He heard Selene’s voice change from the kitchen.

He’d learned that register over the past year the way you learned the sounds of a house you lived in. Which floorboard, which pipe, which silence meant something.

He was in the study doorway before she hung up.

She was sitting very still with the phone in her lap looking at the wall opposite.

“What?” he said.

She looked up at him.

“Whitmore’s legal team found a thirty year old documents from Nene’s personal files in federal discovery,” She paused. “ Avalon, Nene knew about  your father, about Whitmore and knew exactly what happened to him.”

The study was very quiet.

He came in and sat down.

“How much did she know?” he said.

“Diana said everything. From documentation to letters between Nene and a private investigator she hired eighteen months after your father died. He traced the accident back to Whitmore and had evidence, real evidences.”

“She had evidence.”

“Yes.”

“For thirty years she had evidence and she said nothing.”

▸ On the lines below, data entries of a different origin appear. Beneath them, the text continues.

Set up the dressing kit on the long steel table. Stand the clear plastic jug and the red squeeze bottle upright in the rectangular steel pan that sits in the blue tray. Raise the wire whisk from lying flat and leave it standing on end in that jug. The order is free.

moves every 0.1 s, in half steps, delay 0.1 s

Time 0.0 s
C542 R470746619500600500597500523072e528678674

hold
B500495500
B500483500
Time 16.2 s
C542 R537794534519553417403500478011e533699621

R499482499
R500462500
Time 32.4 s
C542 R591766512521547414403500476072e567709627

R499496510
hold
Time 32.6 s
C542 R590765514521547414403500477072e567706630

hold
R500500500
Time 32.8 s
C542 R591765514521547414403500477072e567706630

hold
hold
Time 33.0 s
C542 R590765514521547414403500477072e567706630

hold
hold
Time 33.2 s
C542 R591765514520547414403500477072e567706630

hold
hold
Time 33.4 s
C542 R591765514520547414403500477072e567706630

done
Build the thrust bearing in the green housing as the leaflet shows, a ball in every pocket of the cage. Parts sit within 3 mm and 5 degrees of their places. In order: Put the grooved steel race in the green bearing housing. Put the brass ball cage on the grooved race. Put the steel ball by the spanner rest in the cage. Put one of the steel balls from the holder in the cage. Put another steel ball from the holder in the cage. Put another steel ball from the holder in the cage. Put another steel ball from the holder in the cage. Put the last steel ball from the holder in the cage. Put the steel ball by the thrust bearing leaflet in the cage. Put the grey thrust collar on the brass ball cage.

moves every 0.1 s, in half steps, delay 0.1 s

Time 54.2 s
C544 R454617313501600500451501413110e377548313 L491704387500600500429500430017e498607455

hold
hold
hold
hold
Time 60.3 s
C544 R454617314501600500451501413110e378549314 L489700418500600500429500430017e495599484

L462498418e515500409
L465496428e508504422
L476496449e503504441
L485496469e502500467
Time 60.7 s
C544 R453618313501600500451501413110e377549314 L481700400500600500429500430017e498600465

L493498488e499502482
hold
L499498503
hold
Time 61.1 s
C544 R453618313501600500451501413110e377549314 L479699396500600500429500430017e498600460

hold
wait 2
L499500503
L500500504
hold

Selene didn’t answer because there was no answer that helped.

Avalon sat with it.

He thought about Nene, the woman who had raised him after his father died and  had held Pierce Holdings together through decades of pressure and competition and threat. She had structured a will so elaborate and so deliberate that it had reached past her own death and rearranged his entire life.

He’d always known she was strategic but hadn’t known the strategy went this deep.

“If she had evidence why didn’t she go to the police, the federal authorities or to anyone.” He asked to no one in particular.

“Diana thinks she was protecting something.”

“What?”

“You.” Selene said it quietly. “Diana thinks Whitmore made the same visit to Nene that he made to Catherine and gave the same warning dressed as condolence, so, Nene made the same calculation Catherine made.” She paused. “She had a young grandson ,she was alone and so buried all the evidence.”

Avalon stood and started pacing before finally settling by the window.

Outside San Francisco was doing its morning thing, delivery trucks and coffee shops opening and people moving through their ordinary lives completely indifferent to the fact that thirty years of buried truth was sitting in a federal discovery file somewhere.

His grandmother had known, carried it and had built an entire life around protecting what remained while the man responsible sat on a committee overseeing her company.

“The will,” he said.

Selene was quiet.

“The marriage clause forcing me to marry you and bringing you back.” He turned around. “She was building something not just protecting the inheritance.”

Selene said slowly.“She was building a case by bringing us together. She was creating the situation that would eventually surface everything, she knew if you and I were in the same room long enough, if Pierce Holdings was contested enough, it would all come out eventually.”

“She used us.”

“She protected us,” Selene said. “The way she knew how, which happens to be the long way.”

He looked at her.

The woman sitting in his study at seven in the morning with a Pierce Foundation proposal on her laptop and thirty years of his family’s history rearranging itself around her.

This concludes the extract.